Today’s guest(s): Damon Owens, executive director of the Theology of the Body Institute

Links from today’s show:

Today’s topics: Theology of the Body Institute

1st segment: Scot welcomed Fr. Matt to the show and wished him Happy Easter. They noted that Easter takes place over 8 days. Fr. Matt said on Holy Thursday he concelebrated Mass at St. Joseph in Holbrook and then on Good Friday he took part in the Hunger for Justice retreat in Nahant. He then concelebrated the Easter Vigil at St. Mary’s in Lynn with many of the teens from the Hunger for Justice retreat. On Sunday, he was back at St. Joseph and then celebrated Mass in the chapel at Bridgewater State College.

Fr. Matt said the Hunger for Justice retreat was wonderful. He said the receptivity of the teens and reverence and respect were powerful. He said the retreat began on Short Beach in Nahant with a lesson that salvation is impossible on our own and that God comes to save us. They then walked in a procession with the Cross to St. Thomas Aquinas Church. He said lots of people were drawn to what the hundreds of teens were doing. He said their actions proclaimed Jesus.

Scot said he saw many of the photos from the beach at http://www.flickr.com/photos/bostoncatholic/sets/72157629754287927/

Today’s topic is Theology of the Body. Fr. Matt said Pope John Paul II began to write and reflect upon the Theology of the Body at the beginning of the sexual revolution. He believes this is a profound gift from God to speak to the hearts of all people, especially the young, to help them realize our lives are intended to be a gift given to another, and that gift is inscribed in our bodies. It speaks to the hook-up culture many of our young people are saturated in today.

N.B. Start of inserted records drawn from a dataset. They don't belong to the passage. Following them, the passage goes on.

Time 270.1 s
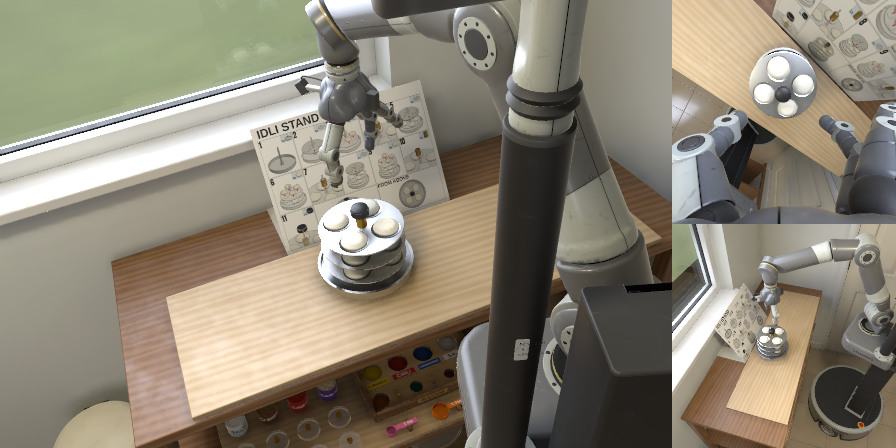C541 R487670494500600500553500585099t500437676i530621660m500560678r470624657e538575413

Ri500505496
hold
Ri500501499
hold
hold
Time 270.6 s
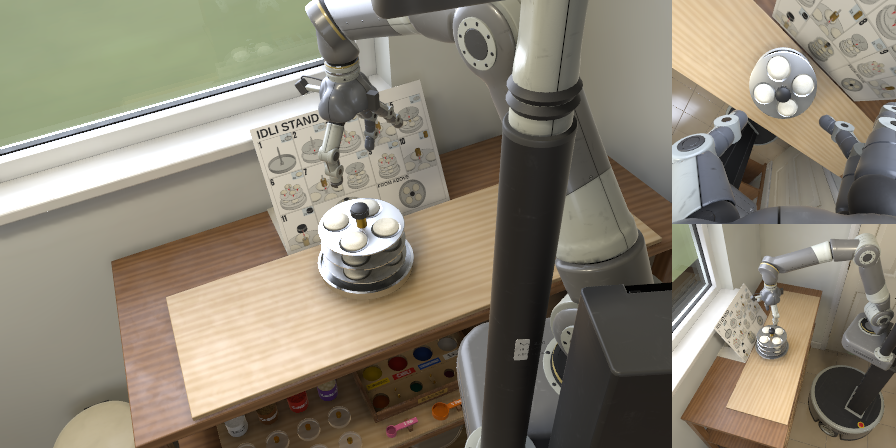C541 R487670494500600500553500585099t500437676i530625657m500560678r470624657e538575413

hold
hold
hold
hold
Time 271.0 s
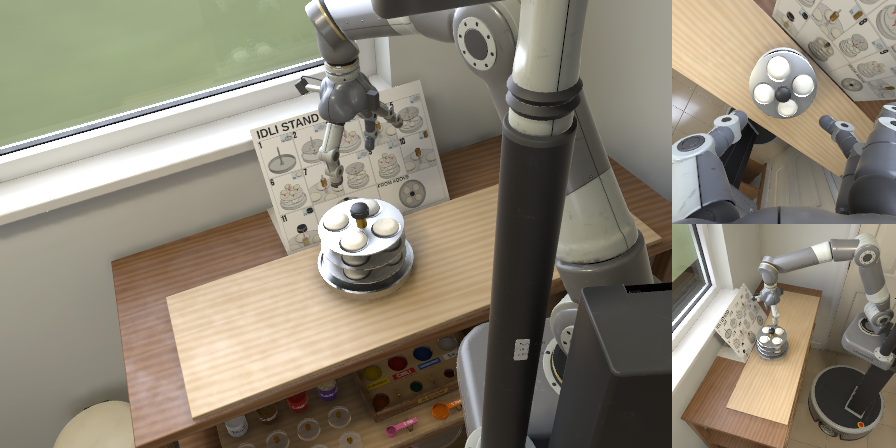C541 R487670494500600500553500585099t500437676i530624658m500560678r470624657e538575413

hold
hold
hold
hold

2nd segment: Scot welcomed Damon Owens to the show. Scot asked him how Pope John Paul developed the Theology of the Body. Damon said like many of the major teachings in the Church, this developed out of a crisis. He said it takes time to delve into it. It responds to some of the worst degradation of humanity in history during the 20th century and it tell us what it means to be a human being.

Scot said Pope John Paul put these teachings forward in a series of 129 Wednesday general audiences over 5 years ending in 1984. He thought it was so central in our understanding of the human person and how we relate to each other. Damon said it is the culmination of his priesthood from his time as a pastor to theology professor to bishop and cardinal and then pope. It laid the foundation for the entire 25-year pontificate. Each encyclical shows how he unveils it and applies it to every facet of the world.

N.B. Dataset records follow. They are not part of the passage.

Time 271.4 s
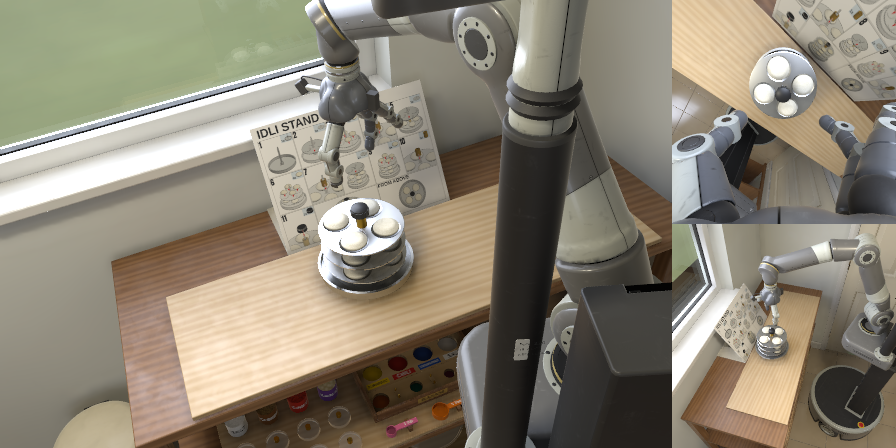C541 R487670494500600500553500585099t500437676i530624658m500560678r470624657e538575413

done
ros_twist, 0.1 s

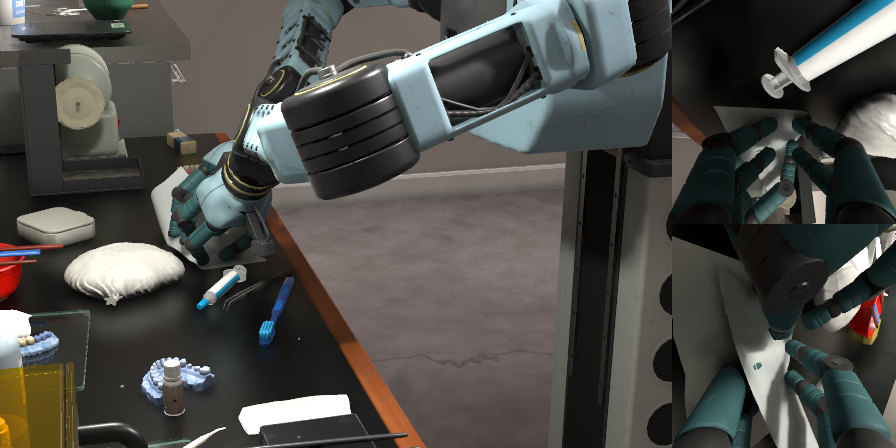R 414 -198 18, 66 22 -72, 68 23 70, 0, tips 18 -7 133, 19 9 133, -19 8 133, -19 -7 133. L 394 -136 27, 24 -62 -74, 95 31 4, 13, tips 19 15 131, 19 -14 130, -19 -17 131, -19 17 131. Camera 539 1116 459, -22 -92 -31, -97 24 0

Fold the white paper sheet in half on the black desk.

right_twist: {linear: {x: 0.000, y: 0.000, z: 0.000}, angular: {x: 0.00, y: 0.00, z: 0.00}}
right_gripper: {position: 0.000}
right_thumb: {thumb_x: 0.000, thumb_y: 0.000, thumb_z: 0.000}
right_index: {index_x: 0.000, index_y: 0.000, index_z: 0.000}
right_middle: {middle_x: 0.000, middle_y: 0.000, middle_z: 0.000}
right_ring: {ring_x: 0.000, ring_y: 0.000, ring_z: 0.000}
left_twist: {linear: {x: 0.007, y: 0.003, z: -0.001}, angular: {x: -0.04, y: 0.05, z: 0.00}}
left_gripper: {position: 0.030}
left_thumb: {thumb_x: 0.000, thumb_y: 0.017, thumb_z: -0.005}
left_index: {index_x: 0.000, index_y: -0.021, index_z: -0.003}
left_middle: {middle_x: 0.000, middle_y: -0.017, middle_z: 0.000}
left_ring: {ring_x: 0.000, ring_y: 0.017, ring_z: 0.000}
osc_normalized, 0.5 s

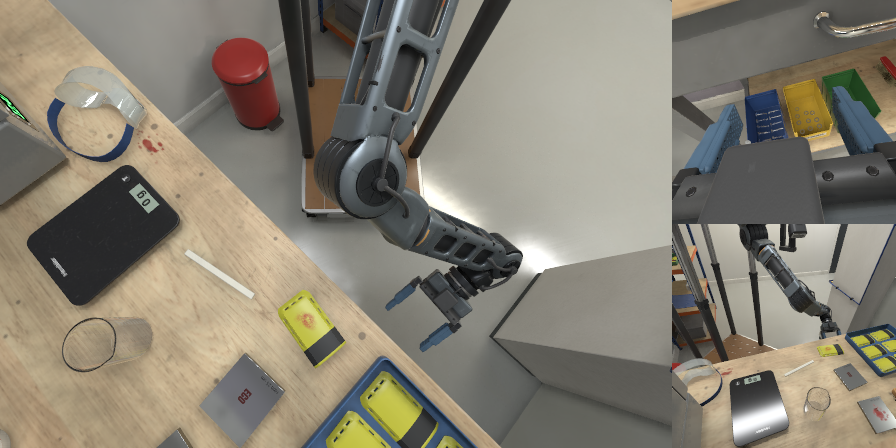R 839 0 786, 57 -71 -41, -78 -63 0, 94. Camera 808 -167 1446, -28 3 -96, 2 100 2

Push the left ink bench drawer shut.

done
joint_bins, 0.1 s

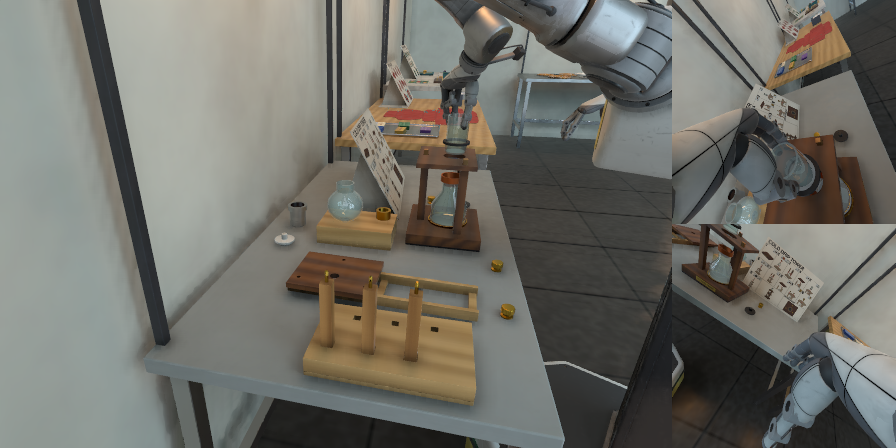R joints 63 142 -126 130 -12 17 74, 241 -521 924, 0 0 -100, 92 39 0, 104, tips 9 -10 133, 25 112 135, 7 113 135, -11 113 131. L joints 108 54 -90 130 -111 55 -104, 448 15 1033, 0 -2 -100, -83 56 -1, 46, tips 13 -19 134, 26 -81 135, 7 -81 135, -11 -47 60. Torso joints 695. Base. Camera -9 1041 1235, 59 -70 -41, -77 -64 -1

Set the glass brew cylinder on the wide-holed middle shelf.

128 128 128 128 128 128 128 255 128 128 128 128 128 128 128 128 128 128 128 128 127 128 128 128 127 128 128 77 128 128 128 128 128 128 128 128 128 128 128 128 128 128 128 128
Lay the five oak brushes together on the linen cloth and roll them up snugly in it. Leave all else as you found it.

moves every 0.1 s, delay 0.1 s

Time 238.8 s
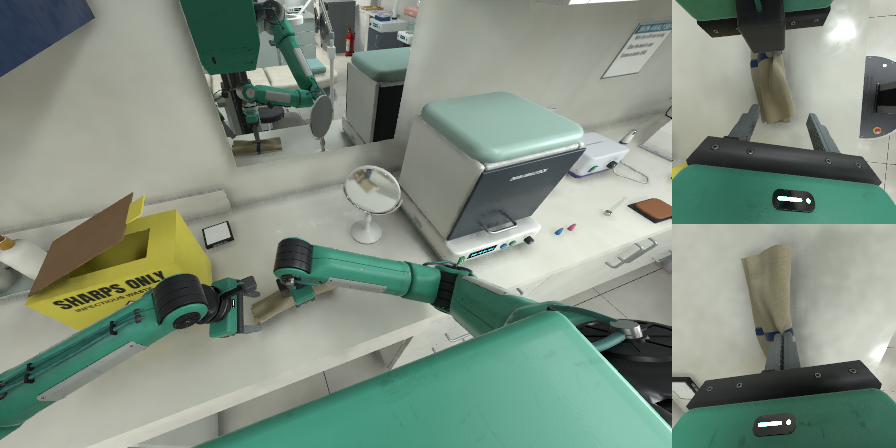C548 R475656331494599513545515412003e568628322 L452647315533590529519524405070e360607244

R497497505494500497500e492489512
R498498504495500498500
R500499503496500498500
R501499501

Scot asked Damon to define what is Theology of the Body. Damon said it is a body of teaching that is the fruit and implementation of the Second Vatican Council. It doesn’t replace the body of faith, but makes it accessible. It’s not a new teaching, but draws from our teachings to help us understand who Christ is and learn what hit means to be made in the image and likeness of God. The first part of the 129 audiences ask and answer the question of who we are, what is our identity. It starts with Adam and Eve in the Garden of Eve.

Scot asked what are some misconceptions about what it means to be a human person debunked by John Paul. Damon said there is an overspiritualization and an overly materialistic view. John Paul said physical and spiritual are not working against each other, but they work together to bring us to the deepest truth about our identity. It’s a both/and not either/or.

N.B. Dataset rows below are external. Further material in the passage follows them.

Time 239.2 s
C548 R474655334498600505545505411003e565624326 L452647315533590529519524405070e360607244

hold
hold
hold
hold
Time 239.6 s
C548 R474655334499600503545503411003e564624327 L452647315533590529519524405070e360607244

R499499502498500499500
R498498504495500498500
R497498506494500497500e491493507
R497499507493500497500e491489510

Damon said they always begin with morality. Everyone asks the fundamental questions of morality, who can they love, how do they know if it’s true love. What they don’t realize is that they’re asking questions of identity more than morality. Questions of the moral law build on top of our identity. If we know who we are, we will know how to act. Many have absorbed a false identity, but they offer the dignity of masculinity and felinity, which have no parallel in our culture.

John Paul said love is an act of the will. We make of ourselves a self-gift, which Christ on the cross is the prime example. In marriage, we make a gift of ourselves as a state of life, where we literally learn how to love and become love by the acts we choose to make and pledge of our being to another. We need to be on our knees asking God how to love with his love.

Fr. Matt said we’ve been called to live our lives as gift, which comes from John Paul’s philosophy of personalism. Damon warned that many of these ideas are deep and profound and hearing them the first time can be intimidating. But we have to recognize the full depth of what John Paul is calling. We are mde in the image and likeness of God, male and female. God created masculinity and femininity out of that image, when God is neither male nor female. God is a communion of divine persons and being made in the image and likeness of God, he has given us the capacity to love as he loves. The language of our bodies shows what we are called to as male and female is a call to communion. We are not meant for solitude. When we love like God, we become what we love like, we become God.

Damon said John Paul said overcoming the dominance of sin, the temptation to concupiscence is the beginning of the accessibility of eternal life won by Jesus Christ. The challenge is to live purity of the heart. We have to dig deep to things that move our heart. We have to seek, will, and do the good. We have to have a singularity of learning how to love.

Purity is not simply following rules or avoiding some things. It is the singularity of our posture toward God, serving him our of love, not out of a sense of obligation.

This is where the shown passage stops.